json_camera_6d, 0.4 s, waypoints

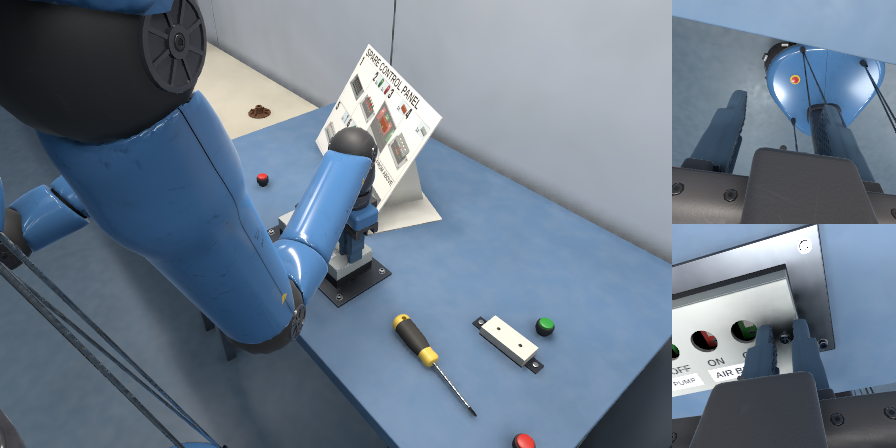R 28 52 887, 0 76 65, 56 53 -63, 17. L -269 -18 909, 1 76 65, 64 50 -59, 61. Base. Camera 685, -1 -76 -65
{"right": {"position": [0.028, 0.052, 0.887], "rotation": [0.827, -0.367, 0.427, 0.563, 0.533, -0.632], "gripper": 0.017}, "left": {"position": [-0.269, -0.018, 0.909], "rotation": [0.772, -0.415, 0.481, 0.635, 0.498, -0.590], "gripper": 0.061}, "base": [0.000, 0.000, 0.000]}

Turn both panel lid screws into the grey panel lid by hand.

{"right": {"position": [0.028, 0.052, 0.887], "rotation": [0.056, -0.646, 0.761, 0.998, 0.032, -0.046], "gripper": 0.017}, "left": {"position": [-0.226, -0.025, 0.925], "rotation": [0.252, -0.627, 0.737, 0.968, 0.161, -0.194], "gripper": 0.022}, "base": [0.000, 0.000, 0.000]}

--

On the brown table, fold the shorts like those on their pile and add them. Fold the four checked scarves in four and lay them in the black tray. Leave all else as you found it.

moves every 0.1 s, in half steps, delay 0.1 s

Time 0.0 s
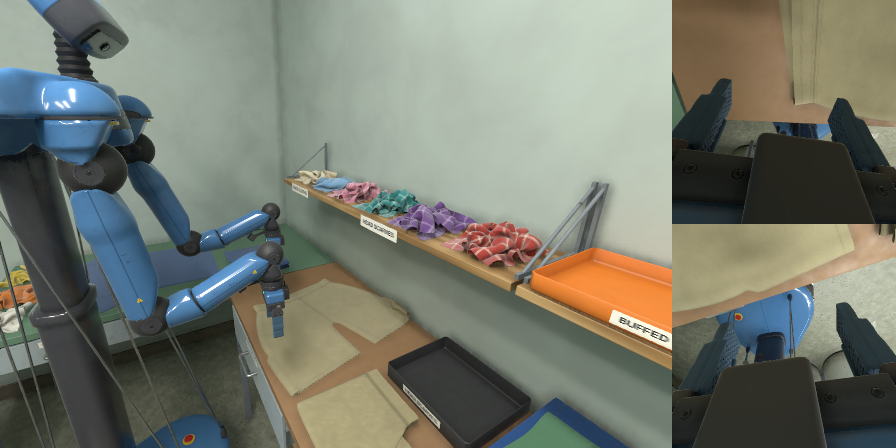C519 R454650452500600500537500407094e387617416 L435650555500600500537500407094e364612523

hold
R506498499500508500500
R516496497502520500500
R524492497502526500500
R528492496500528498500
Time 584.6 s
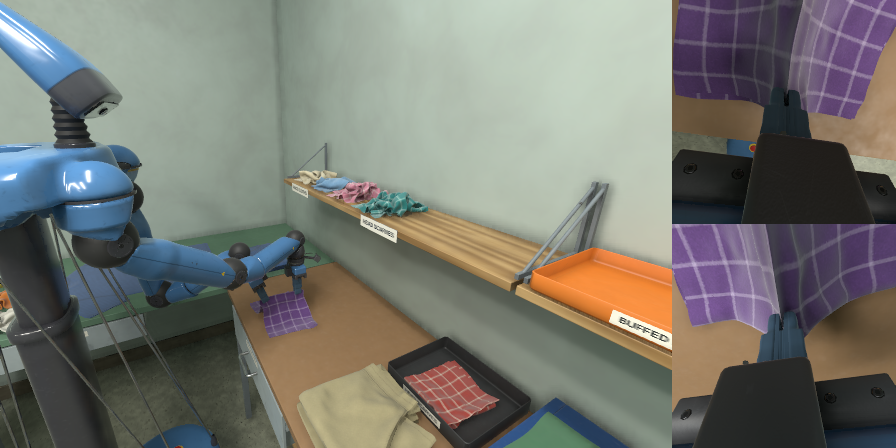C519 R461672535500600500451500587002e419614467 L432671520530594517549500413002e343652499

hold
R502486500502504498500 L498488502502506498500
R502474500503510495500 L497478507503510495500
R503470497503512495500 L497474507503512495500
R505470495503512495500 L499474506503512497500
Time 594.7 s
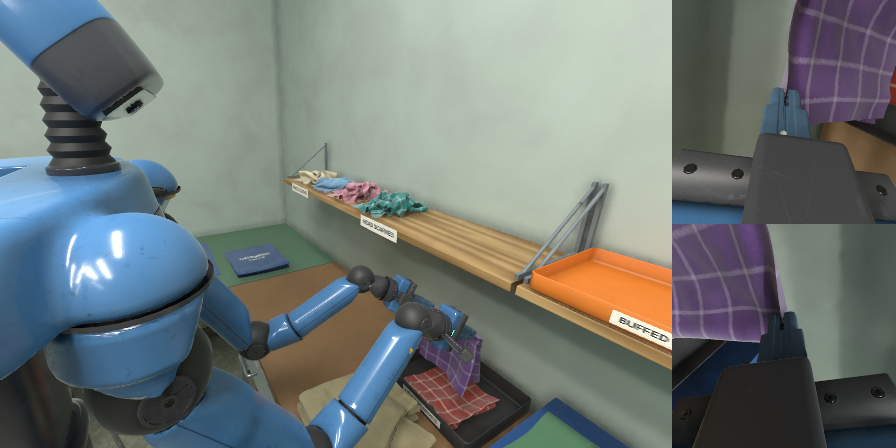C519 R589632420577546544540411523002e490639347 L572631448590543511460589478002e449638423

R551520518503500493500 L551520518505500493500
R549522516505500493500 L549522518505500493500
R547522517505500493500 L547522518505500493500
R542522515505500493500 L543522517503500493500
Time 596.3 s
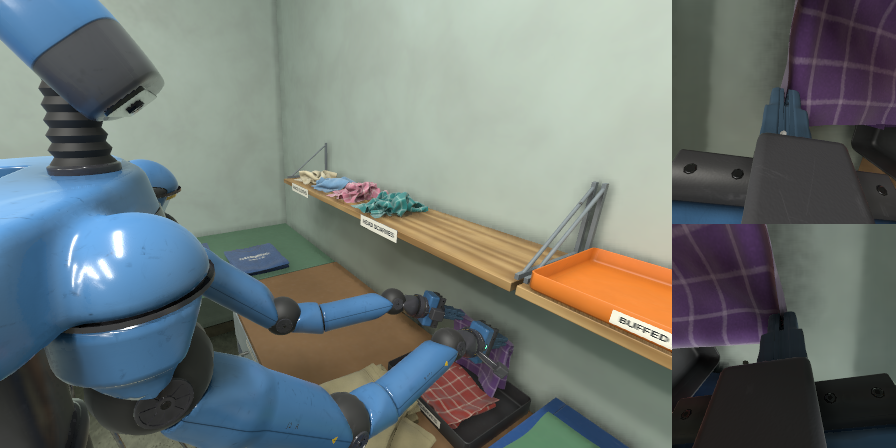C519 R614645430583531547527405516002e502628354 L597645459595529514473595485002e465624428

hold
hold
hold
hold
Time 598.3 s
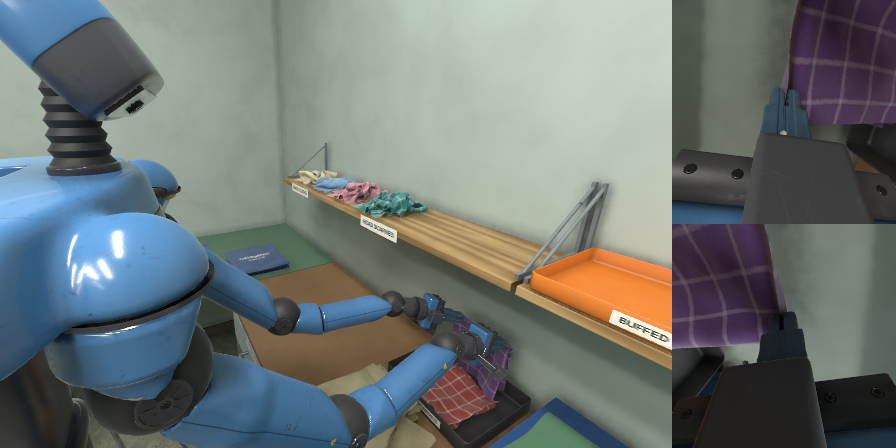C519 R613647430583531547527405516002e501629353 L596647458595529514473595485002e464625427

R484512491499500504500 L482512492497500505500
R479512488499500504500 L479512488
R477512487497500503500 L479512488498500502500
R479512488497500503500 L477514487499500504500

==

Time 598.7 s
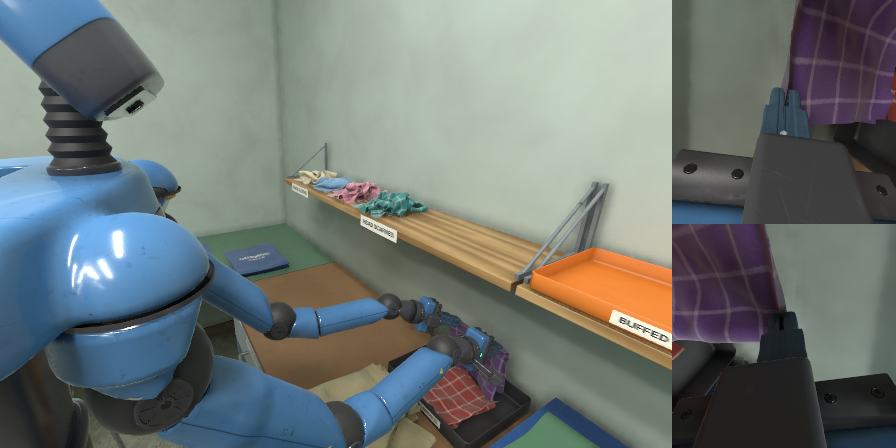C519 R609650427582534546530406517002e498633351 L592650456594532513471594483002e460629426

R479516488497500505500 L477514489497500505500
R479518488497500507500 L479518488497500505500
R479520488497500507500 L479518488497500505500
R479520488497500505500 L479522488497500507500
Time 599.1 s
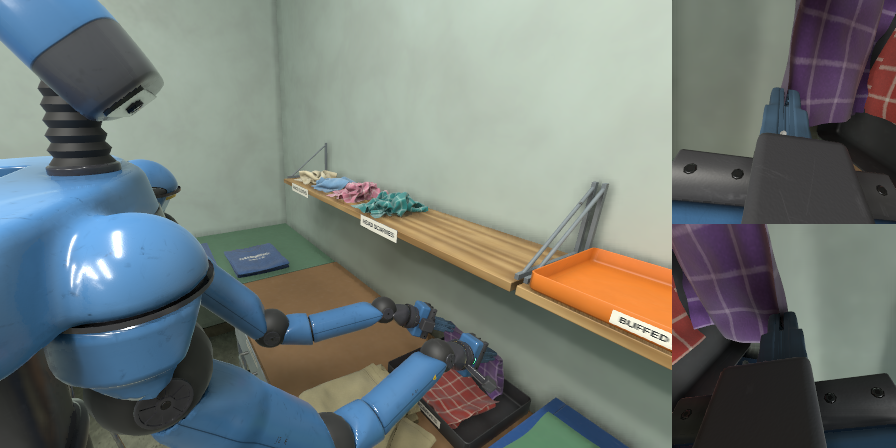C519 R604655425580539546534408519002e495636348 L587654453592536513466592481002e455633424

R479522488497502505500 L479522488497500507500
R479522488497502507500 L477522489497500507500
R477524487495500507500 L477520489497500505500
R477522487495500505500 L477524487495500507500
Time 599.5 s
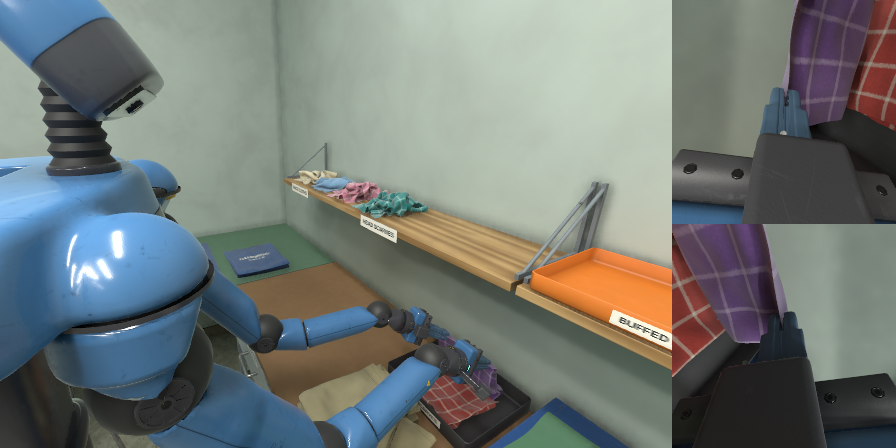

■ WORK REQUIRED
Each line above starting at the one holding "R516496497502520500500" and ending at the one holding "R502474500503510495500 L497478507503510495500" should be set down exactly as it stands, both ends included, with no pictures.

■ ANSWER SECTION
R516496497502520500500
R524492497502526500500
R528492496500528498500
Time 584.6 s
C519 R461672535500600500451500587002e419614467 L432671520530594517549500413002e343652499

hold
R502486500502504498500 L498488502502506498500
R502474500503510495500 L497478507503510495500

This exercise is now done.